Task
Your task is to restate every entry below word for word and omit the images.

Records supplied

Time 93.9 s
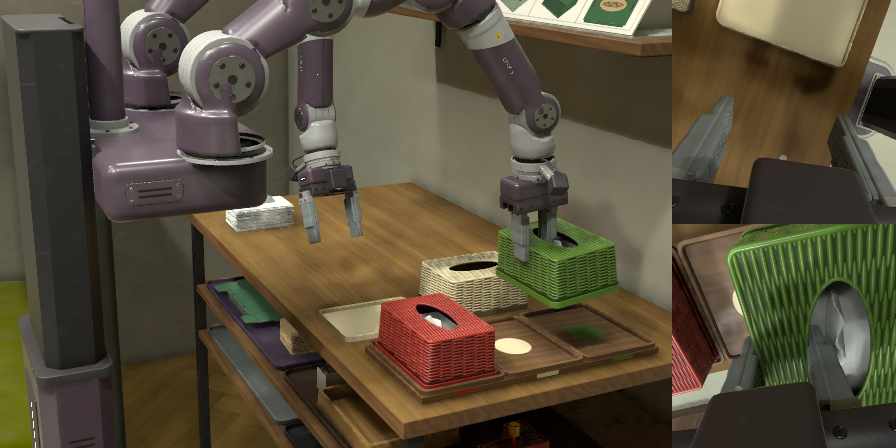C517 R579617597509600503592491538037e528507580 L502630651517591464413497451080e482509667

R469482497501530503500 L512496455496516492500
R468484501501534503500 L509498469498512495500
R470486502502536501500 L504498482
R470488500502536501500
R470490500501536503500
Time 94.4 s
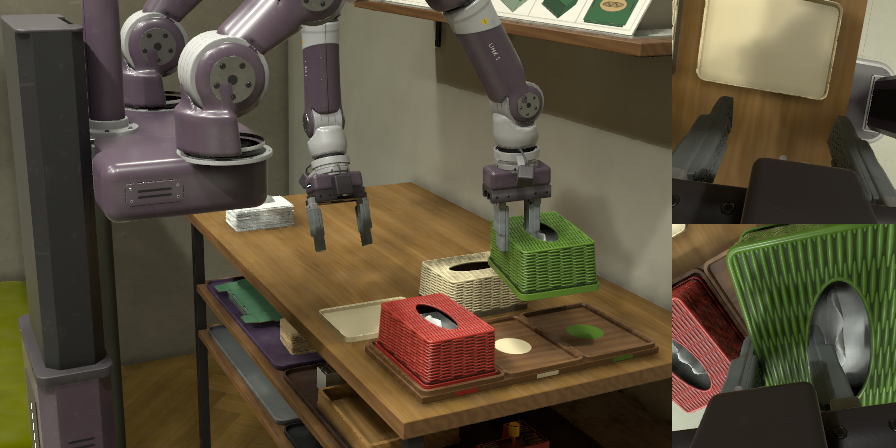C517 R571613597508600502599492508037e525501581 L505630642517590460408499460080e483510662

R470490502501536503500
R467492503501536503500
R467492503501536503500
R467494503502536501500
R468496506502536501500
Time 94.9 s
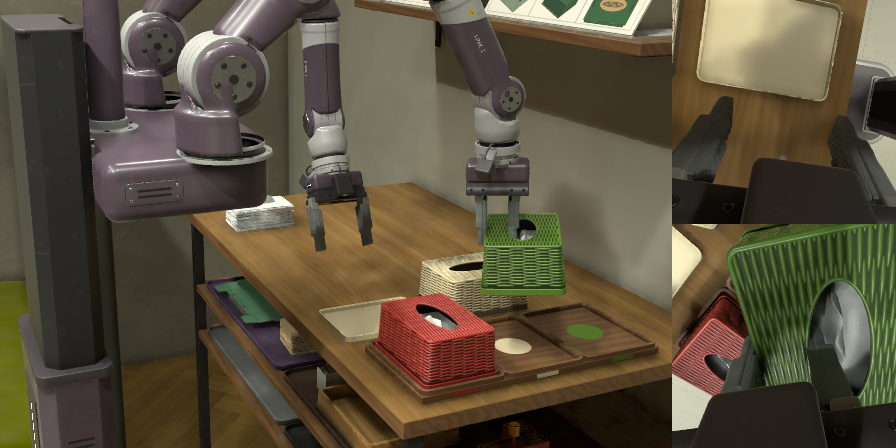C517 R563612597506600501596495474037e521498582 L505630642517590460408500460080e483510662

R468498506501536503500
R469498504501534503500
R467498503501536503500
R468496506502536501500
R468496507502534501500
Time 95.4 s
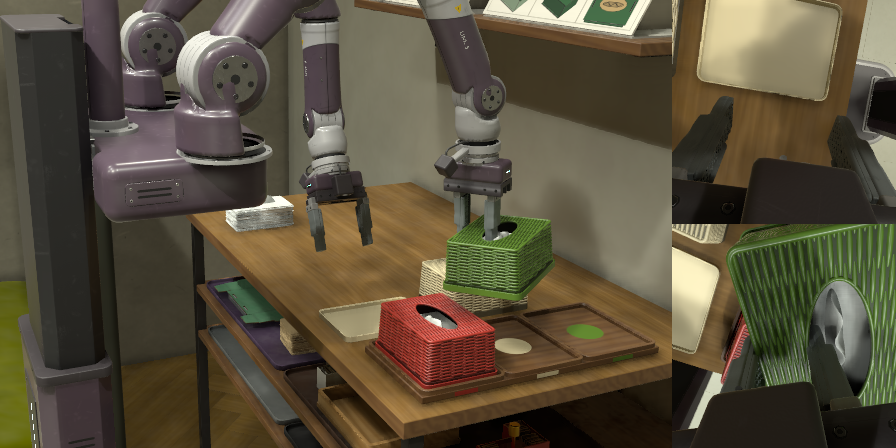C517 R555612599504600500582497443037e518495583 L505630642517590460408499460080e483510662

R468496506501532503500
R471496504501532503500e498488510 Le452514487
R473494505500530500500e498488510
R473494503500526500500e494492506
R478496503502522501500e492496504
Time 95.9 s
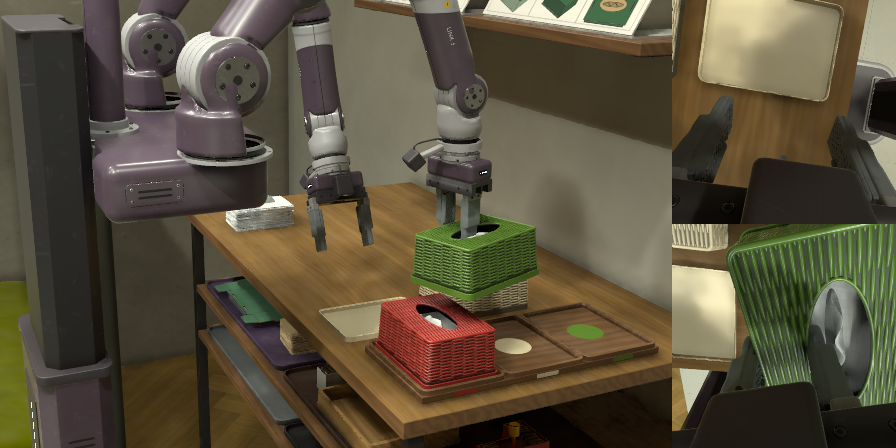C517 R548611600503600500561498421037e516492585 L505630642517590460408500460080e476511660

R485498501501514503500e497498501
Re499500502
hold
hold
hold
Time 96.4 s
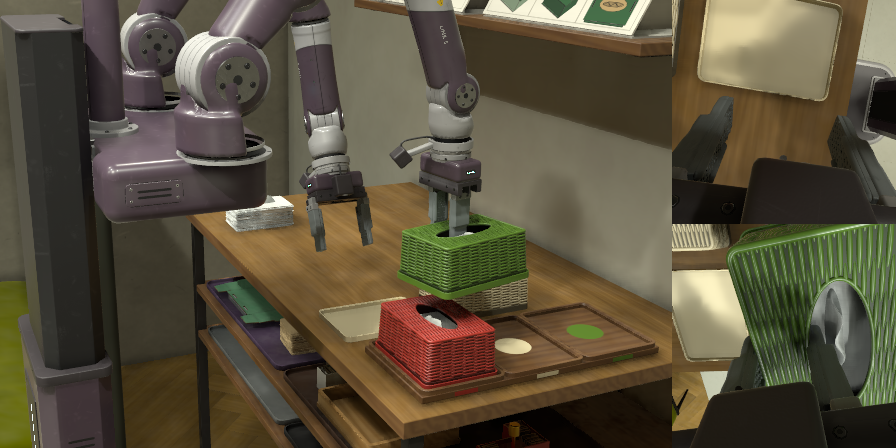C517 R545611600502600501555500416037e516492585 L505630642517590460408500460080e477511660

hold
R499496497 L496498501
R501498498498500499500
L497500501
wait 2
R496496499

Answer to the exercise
Time 93.9 s
C517 R579617597509600503592491538037e528507580 L502630651517591464413497451080e482509667

R469482497501530503500 L512496455496516492500
R468484501501534503500 L509498469498512495500
R470486502502536501500 L504498482
R470488500502536501500
R470490500501536503500
Time 94.4 s
C517 R571613597508600502599492508037e525501581 L505630642517590460408499460080e483510662

R470490502501536503500
R467492503501536503500
R467492503501536503500
R467494503502536501500
R468496506502536501500
Time 94.9 s
C517 R563612597506600501596495474037e521498582 L505630642517590460408500460080e483510662

R468498506501536503500
R469498504501534503500
R467498503501536503500
R468496506502536501500
R468496507502534501500
Time 95.4 s
C517 R555612599504600500582497443037e518495583 L505630642517590460408499460080e483510662

R468496506501532503500
R471496504501532503500e498488510 Le452514487
R473494505500530500500e498488510
R473494503500526500500e494492506
R478496503502522501500e492496504
Time 95.9 s
C517 R548611600503600500561498421037e516492585 L505630642517590460408500460080e476511660

R485498501501514503500e497498501
Re499500502
hold
hold
hold
Time 96.4 s
C517 R545611600502600501555500416037e516492585 L505630642517590460408500460080e477511660

hold
R499496497 L496498501
R501498498498500499500
L497500501
wait 2
R496496499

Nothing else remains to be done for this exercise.